Opening infinitely many nodes (Q2865904)

The author considers holomorphic differentials on the non-compact Riemann surface associated to an infinite connected graph \(\Gamma\). Each vertex in \(\Gamma\) corresponds to a copy of the Riemann sphere in the associated Riemann surface. An edge \(e\) between vertices \(v\) and \(v'\) corresponds to a node at which points \(p_e\) and \(p_e'\) of the spheres corresponding to \(v\) and \(v'\) are identified. The nodes are opened by necks constructed using a sequence \(\mathbf{t} = \big(t_e\big)_{e\in E}\) of complex numbers corresponding to the edges \(e\in E\). Because \(\Gamma\) is infinite, the local coordinates used in the neck construction must satisfy certain technical conditions that would otherwise be unnecessary. Each edge \(e\) corresponds to a neck and thus to a homology class \(\gamma_e\). The motivating question for the paper is whether -- provided a basic necessary condition is satisfied -- a differential can be defined from its periods on the \(\gamma_e\).

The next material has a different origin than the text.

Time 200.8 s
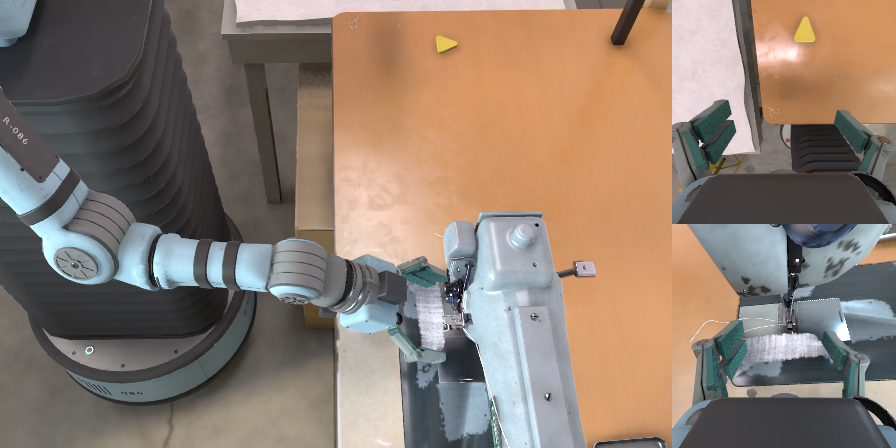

In case \(\Gamma\) is finite and the Riemann surface is consequently compact, the answer is affirmative for sufficiently small \(\mathbf{t}\) [\textit{J. D. Fay}, Theta functions on Riemann surfaces. Berlin etc.: Springer (1973; Zbl 0281.30013)]. When \(\Gamma\) is infinite, the space of periods is no longer finite dimensional, and the norm used on the space of periods may be expected to be decisive. The main result of the paper specifies a class of admissible norms that yield an affirmative answer to the motivating question. Examples of such admissible norms are provided.